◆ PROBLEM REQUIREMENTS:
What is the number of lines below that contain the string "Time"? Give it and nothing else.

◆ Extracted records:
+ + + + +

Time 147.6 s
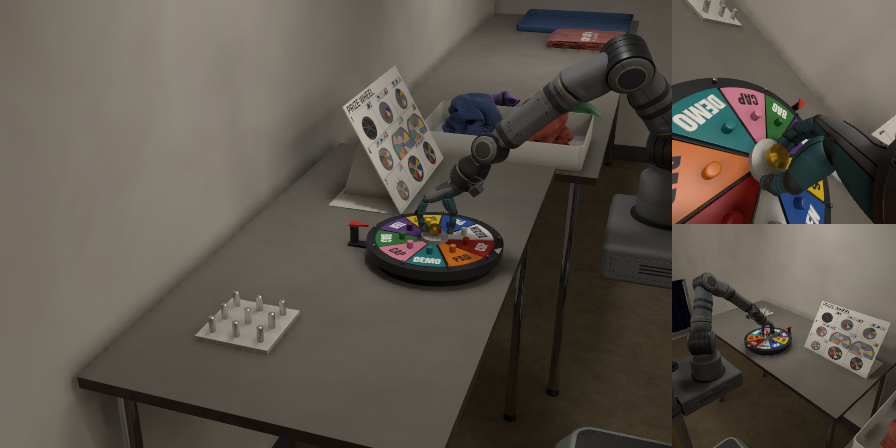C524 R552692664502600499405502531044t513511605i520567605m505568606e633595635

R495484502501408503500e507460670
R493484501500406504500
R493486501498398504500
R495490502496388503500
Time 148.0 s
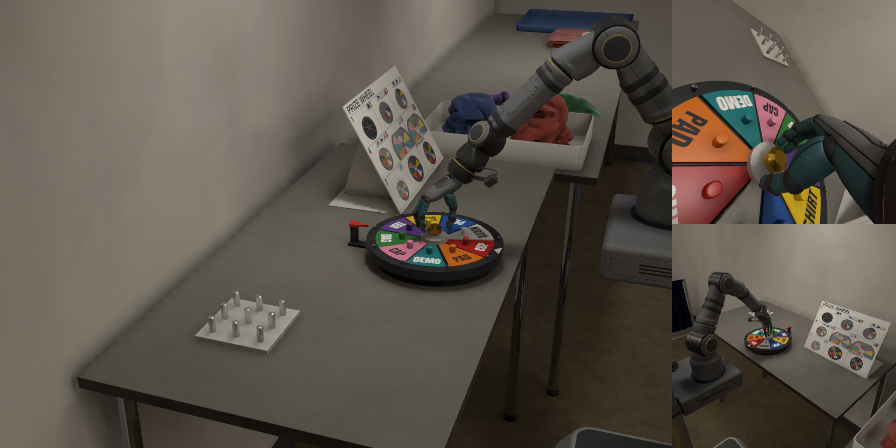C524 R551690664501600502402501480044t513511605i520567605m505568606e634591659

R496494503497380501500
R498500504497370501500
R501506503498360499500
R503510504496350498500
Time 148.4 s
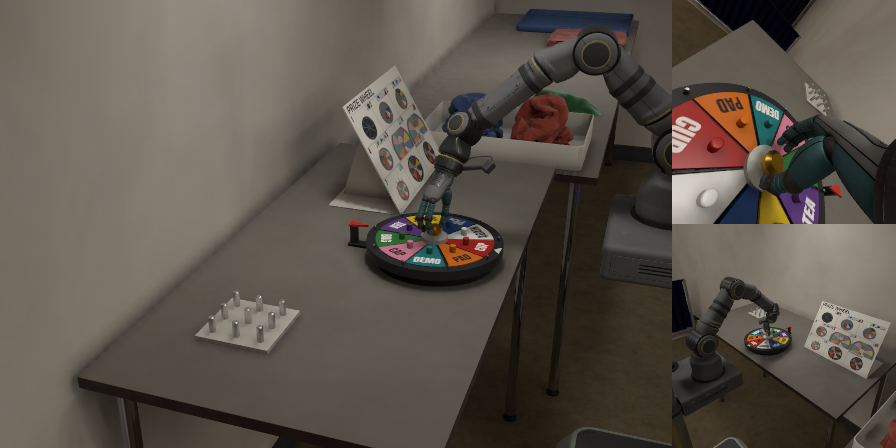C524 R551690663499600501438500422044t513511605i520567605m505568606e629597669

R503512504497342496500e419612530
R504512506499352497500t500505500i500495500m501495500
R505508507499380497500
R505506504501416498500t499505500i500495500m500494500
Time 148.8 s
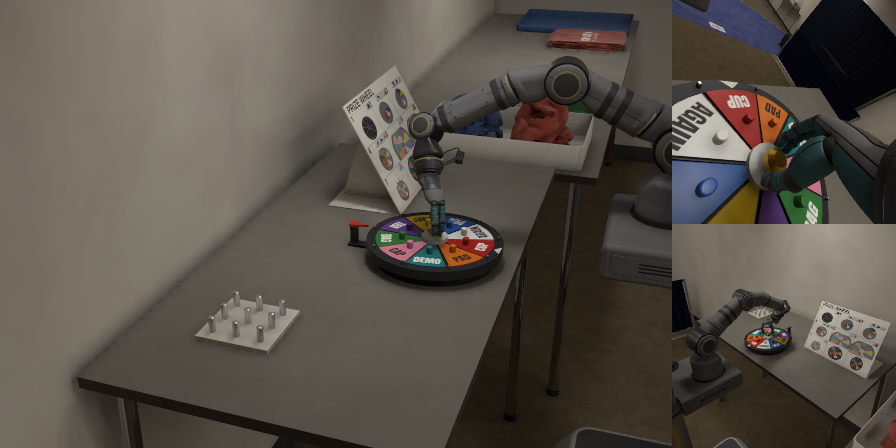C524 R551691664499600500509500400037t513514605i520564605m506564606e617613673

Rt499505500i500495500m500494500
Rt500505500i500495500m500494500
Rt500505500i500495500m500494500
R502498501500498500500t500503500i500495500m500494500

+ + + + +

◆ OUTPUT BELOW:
4